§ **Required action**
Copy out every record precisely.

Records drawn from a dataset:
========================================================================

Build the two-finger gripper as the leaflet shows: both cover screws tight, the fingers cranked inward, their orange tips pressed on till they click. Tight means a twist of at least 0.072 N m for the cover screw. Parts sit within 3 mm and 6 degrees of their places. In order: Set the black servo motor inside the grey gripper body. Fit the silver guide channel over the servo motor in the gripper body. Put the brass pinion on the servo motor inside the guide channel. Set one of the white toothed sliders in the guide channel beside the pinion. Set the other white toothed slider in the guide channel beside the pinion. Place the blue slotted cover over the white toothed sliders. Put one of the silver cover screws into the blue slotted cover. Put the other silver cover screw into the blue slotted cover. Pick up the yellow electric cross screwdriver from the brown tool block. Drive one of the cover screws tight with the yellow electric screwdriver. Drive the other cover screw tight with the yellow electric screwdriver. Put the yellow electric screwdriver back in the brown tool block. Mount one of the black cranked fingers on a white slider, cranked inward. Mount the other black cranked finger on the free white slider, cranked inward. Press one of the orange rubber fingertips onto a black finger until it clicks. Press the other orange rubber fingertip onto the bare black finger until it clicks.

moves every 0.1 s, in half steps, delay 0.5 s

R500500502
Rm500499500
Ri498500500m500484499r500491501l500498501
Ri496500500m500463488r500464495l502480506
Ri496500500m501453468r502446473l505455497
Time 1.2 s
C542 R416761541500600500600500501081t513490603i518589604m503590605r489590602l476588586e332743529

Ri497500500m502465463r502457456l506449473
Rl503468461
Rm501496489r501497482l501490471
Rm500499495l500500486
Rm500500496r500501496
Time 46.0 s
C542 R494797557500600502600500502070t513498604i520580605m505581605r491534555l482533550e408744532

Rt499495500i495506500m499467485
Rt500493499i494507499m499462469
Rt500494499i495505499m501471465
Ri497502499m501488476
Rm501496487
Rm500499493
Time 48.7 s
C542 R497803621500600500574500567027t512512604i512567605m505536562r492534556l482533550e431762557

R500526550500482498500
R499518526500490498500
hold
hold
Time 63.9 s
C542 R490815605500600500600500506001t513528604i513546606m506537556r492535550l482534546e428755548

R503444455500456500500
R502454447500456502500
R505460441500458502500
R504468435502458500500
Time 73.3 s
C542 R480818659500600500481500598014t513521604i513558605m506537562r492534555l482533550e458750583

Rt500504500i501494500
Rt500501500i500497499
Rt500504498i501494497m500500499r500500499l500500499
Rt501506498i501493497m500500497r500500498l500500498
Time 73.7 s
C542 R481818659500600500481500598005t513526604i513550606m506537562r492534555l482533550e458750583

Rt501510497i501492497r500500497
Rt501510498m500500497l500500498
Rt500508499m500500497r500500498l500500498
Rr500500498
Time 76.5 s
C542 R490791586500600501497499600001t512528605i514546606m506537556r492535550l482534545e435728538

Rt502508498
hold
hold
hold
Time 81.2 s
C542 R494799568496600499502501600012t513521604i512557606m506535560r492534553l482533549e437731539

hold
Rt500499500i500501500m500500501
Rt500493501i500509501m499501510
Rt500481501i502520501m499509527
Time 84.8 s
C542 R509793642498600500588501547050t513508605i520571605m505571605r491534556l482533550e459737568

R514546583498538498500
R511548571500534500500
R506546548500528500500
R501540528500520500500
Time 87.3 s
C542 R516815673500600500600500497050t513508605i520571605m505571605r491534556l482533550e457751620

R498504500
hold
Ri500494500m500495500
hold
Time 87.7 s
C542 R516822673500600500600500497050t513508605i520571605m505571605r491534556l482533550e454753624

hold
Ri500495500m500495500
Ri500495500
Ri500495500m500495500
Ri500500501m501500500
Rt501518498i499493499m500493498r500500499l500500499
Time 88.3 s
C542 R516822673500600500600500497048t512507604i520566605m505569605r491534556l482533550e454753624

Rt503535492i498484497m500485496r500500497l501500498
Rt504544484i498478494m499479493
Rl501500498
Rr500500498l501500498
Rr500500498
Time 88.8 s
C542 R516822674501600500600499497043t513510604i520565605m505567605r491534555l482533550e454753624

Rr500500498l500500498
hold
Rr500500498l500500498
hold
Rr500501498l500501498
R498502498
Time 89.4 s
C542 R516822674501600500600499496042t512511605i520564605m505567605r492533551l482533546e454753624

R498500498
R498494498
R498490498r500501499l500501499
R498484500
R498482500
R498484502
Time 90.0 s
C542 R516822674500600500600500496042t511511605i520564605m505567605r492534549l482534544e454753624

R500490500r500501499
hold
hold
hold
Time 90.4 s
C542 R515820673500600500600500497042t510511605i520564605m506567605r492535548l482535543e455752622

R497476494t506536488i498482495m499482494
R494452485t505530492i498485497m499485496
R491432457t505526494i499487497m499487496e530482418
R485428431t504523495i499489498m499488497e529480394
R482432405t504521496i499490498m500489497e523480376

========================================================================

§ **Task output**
Build the two-finger gripper as the leaflet shows: both cover screws tight, the fingers cranked inward, their orange tips pressed on till they click. Tight means a twist of at least 0.072 N m for the cover screw. Parts sit within 3 mm and 6 degrees of their places. In order: Set the black servo motor inside the grey gripper body. Fit the silver guide channel over the servo motor in the gripper body. Put the brass pinion on the servo motor inside the guide channel. Set one of the white toothed sliders in the guide channel beside the pinion. Set the other white toothed slider in the guide channel beside the pinion. Place the blue slotted cover over the white toothed sliders. Put one of the silver cover screws into the blue slotted cover. Put the other silver cover screw into the blue slotted cover. Pick up the yellow electric cross screwdriver from the brown tool block. Drive one of the cover screws tight with the yellow electric screwdriver. Drive the other cover screw tight with the yellow electric screwdriver. Put the yellow electric screwdriver back in the brown tool block. Mount one of the black cranked fingers on a white slider, cranked inward. Mount the other black cranked finger on the free white slider, cranked inward. Press one of the orange rubber fingertips onto a black finger until it clicks. Press the other orange rubber fingertip onto the bare black finger until it clicks.

moves every 0.1 s, in half steps, delay 0.5 s

R500500502
Rm500499500
Ri498500500m500484499r500491501l500498501
Ri496500500m500463488r500464495l502480506
Ri496500500m501453468r502446473l505455497
Time 1.2 s
C542 R416761541500600500600500501081t513490603i518589604m503590605r489590602l476588586e332743529

Ri497500500m502465463r502457456l506449473
Rl503468461
Rm501496489r501497482l501490471
Rm500499495l500500486
Rm500500496r500501496
Time 46.0 s
C542 R494797557500600502600500502070t513498604i520580605m505581605r491534555l482533550e408744532

Rt499495500i495506500m499467485
Rt500493499i494507499m499462469
Rt500494499i495505499m501471465
Ri497502499m501488476
Rm501496487
Rm500499493
Time 48.7 s
C542 R497803621500600500574500567027t512512604i512567605m505536562r492534556l482533550e431762557

R500526550500482498500
R499518526500490498500
hold
hold
Time 63.9 s
C542 R490815605500600500600500506001t513528604i513546606m506537556r492535550l482534546e428755548

R503444455500456500500
R502454447500456502500
R505460441500458502500
R504468435502458500500
Time 73.3 s
C542 R480818659500600500481500598014t513521604i513558605m506537562r492534555l482533550e458750583

Rt500504500i501494500
Rt500501500i500497499
Rt500504498i501494497m500500499r500500499l500500499
Rt501506498i501493497m500500497r500500498l500500498
Time 73.7 s
C542 R481818659500600500481500598005t513526604i513550606m506537562r492534555l482533550e458750583

Rt501510497i501492497r500500497
Rt501510498m500500497l500500498
Rt500508499m500500497r500500498l500500498
Rr500500498
Time 76.5 s
C542 R490791586500600501497499600001t512528605i514546606m506537556r492535550l482534545e435728538

Rt502508498
hold
hold
hold
Time 81.2 s
C542 R494799568496600499502501600012t513521604i512557606m506535560r492534553l482533549e437731539

hold
Rt500499500i500501500m500500501
Rt500493501i500509501m499501510
Rt500481501i502520501m499509527
Time 84.8 s
C542 R509793642498600500588501547050t513508605i520571605m505571605r491534556l482533550e459737568

R514546583498538498500
R511548571500534500500
R506546548500528500500
R501540528500520500500
Time 87.3 s
C542 R516815673500600500600500497050t513508605i520571605m505571605r491534556l482533550e457751620

R498504500
hold
Ri500494500m500495500
hold
Time 87.7 s
C542 R516822673500600500600500497050t513508605i520571605m505571605r491534556l482533550e454753624

hold
Ri500495500m500495500
Ri500495500
Ri500495500m500495500
Ri500500501m501500500
Rt501518498i499493499m500493498r500500499l500500499
Time 88.3 s
C542 R516822673500600500600500497048t512507604i520566605m505569605r491534556l482533550e454753624

Rt503535492i498484497m500485496r500500497l501500498
Rt504544484i498478494m499479493
Rl501500498
Rr500500498l501500498
Rr500500498
Time 88.8 s
C542 R516822674501600500600499497043t513510604i520565605m505567605r491534555l482533550e454753624

Rr500500498l500500498
hold
Rr500500498l500500498
hold
Rr500501498l500501498
R498502498
Time 89.4 s
C542 R516822674501600500600499496042t512511605i520564605m505567605r492533551l482533546e454753624

R498500498
R498494498
R498490498r500501499l500501499
R498484500
R498482500
R498484502
Time 90.0 s
C542 R516822674500600500600500496042t511511605i520564605m505567605r492534549l482534544e454753624

R500490500r500501499
hold
hold
hold
Time 90.4 s
C542 R515820673500600500600500497042t510511605i520564605m506567605r492535548l482535543e455752622

R497476494t506536488i498482495m499482494
R494452485t505530492i498485497m499485496
R491432457t505526494i499487497m499487496e530482418
R485428431t504523495i499489498m499488497e529480394
R482432405t504521496i499490498m500489497e523480376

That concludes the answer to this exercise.